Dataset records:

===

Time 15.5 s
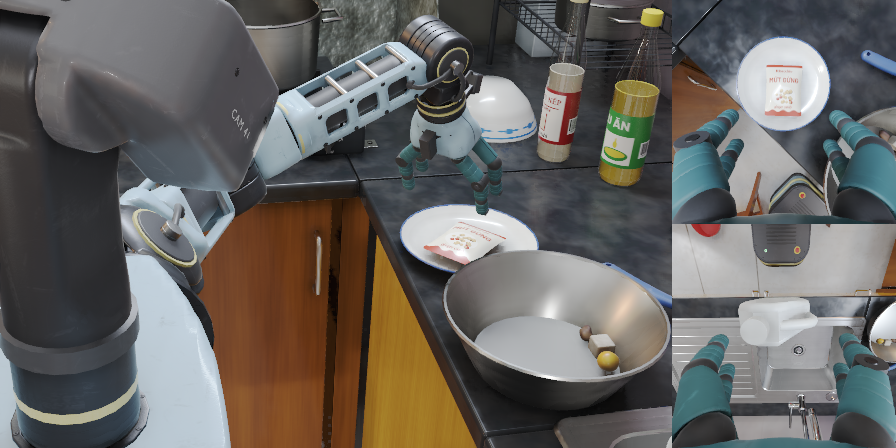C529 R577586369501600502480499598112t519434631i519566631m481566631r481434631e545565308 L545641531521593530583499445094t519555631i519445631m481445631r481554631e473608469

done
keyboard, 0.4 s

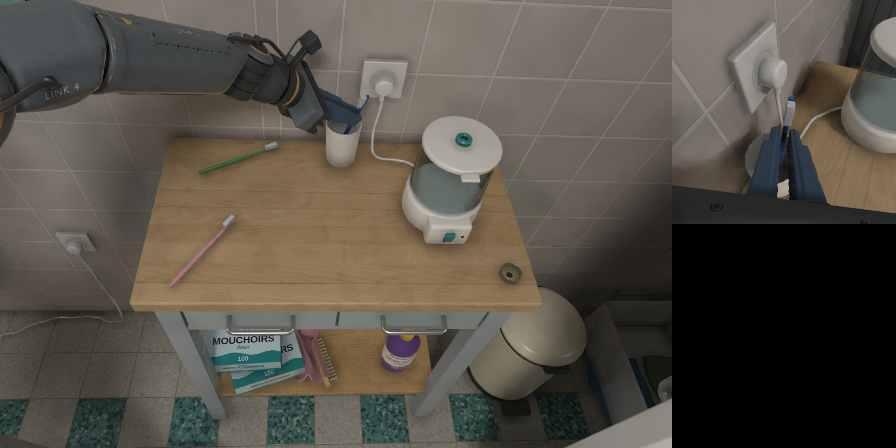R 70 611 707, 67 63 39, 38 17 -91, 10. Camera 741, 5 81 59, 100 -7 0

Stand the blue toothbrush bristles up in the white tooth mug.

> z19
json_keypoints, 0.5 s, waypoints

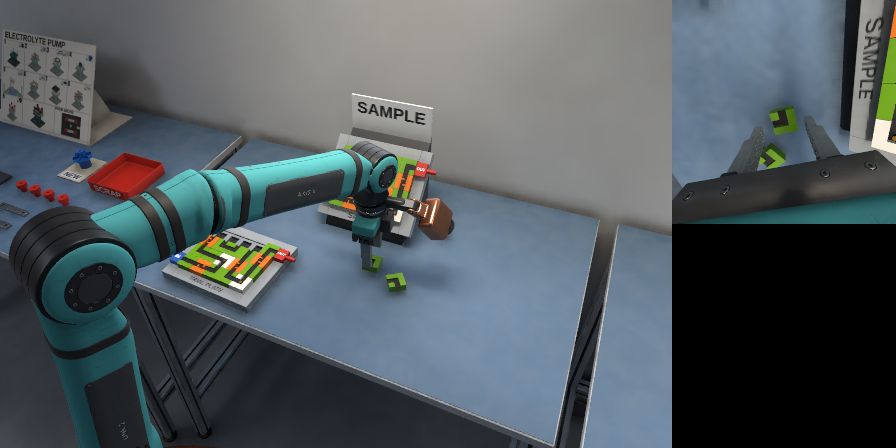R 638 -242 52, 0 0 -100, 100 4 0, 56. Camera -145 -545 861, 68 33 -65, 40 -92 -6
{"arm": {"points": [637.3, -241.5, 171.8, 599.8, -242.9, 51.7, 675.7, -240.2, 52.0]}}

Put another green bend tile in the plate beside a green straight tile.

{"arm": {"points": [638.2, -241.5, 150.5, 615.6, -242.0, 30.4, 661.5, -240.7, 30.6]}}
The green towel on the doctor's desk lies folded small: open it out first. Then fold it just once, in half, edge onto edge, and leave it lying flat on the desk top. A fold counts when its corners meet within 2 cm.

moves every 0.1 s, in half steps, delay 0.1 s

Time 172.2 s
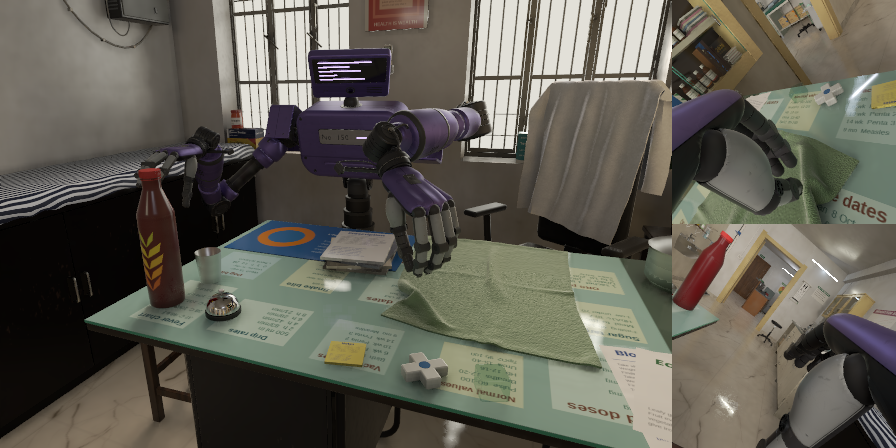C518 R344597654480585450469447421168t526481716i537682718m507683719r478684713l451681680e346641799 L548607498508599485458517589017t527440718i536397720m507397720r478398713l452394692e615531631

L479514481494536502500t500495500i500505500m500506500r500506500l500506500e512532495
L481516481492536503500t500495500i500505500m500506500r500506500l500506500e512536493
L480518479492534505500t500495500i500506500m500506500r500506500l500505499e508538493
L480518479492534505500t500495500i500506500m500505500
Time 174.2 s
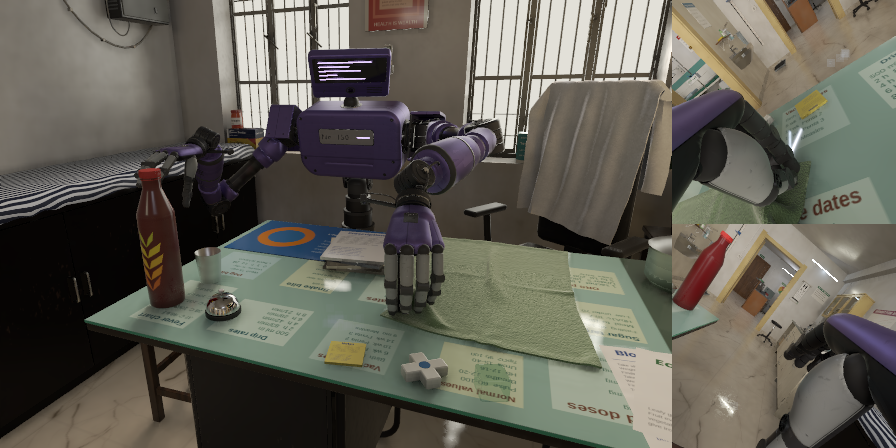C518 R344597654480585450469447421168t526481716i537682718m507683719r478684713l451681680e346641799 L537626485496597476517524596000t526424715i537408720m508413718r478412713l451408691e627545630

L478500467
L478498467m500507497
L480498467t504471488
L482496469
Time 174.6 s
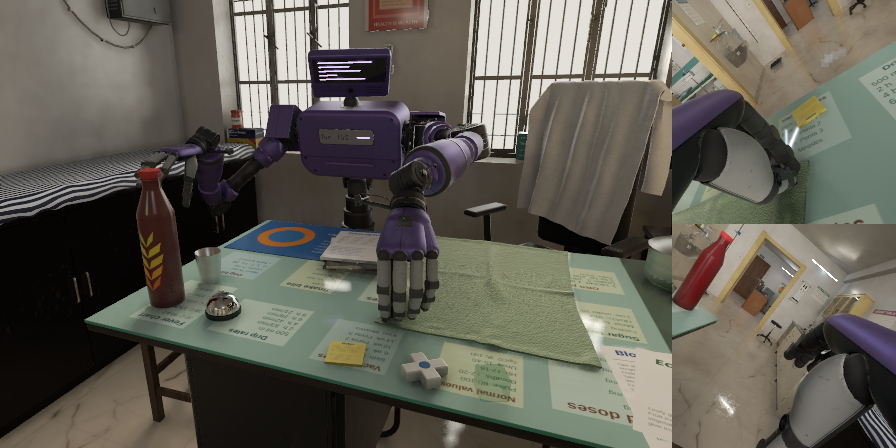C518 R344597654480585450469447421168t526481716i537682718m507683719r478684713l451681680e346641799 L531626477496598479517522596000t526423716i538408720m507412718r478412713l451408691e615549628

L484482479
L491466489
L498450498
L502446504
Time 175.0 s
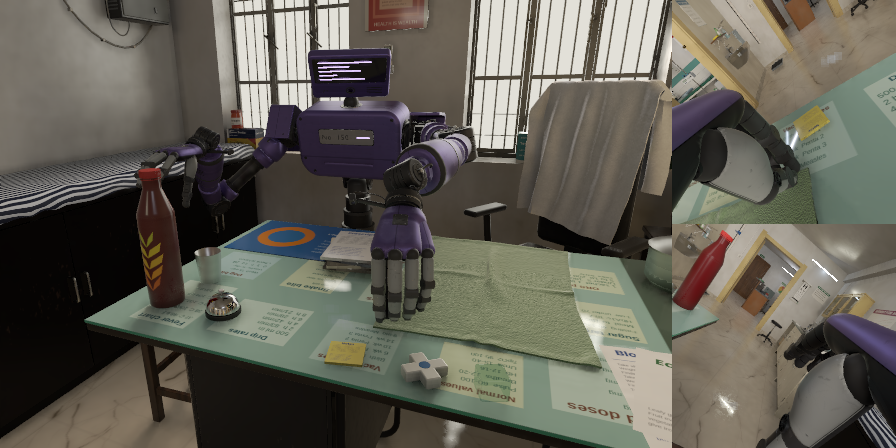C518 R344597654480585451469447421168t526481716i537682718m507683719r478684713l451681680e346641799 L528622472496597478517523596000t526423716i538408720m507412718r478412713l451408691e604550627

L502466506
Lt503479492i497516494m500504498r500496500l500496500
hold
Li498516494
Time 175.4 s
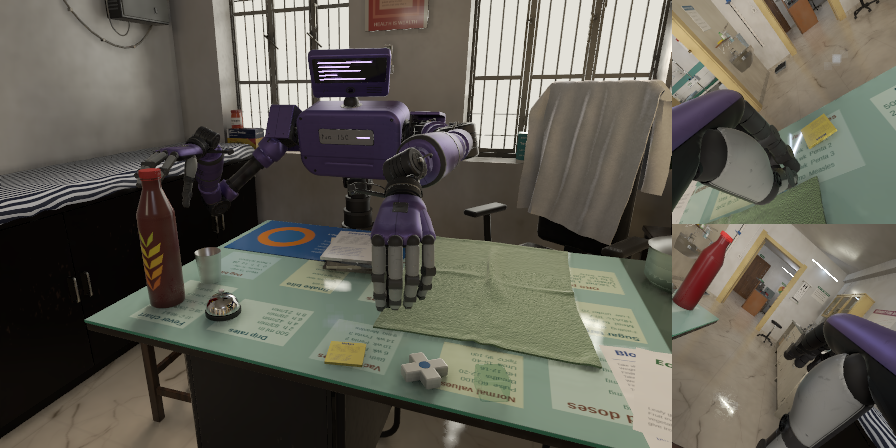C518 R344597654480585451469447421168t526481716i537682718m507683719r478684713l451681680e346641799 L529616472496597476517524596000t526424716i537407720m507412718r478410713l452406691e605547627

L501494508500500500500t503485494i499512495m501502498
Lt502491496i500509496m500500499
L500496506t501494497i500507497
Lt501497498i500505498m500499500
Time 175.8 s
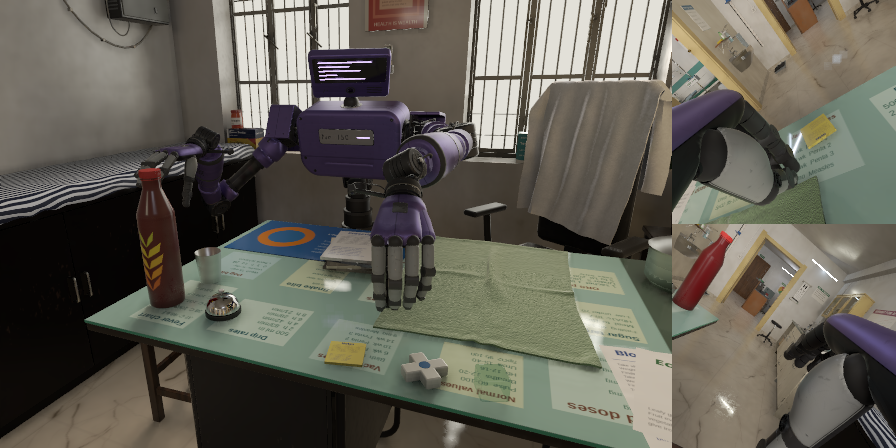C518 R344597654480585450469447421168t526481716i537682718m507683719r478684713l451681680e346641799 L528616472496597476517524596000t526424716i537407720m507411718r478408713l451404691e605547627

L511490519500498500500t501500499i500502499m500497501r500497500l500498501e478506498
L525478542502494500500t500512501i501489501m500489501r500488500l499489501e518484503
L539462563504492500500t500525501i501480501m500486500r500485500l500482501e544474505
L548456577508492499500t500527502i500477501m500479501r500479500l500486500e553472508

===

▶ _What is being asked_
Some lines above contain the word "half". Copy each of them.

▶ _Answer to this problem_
The green towel on the doctor's desk lies folded small: open it out first. Then fold it just once, in half, edge onto edge, and leave it lying flat on the desk top. A fold counts when its corners meet within 2 cm.
moves every 0.1 s, in half steps, delay 0.1 s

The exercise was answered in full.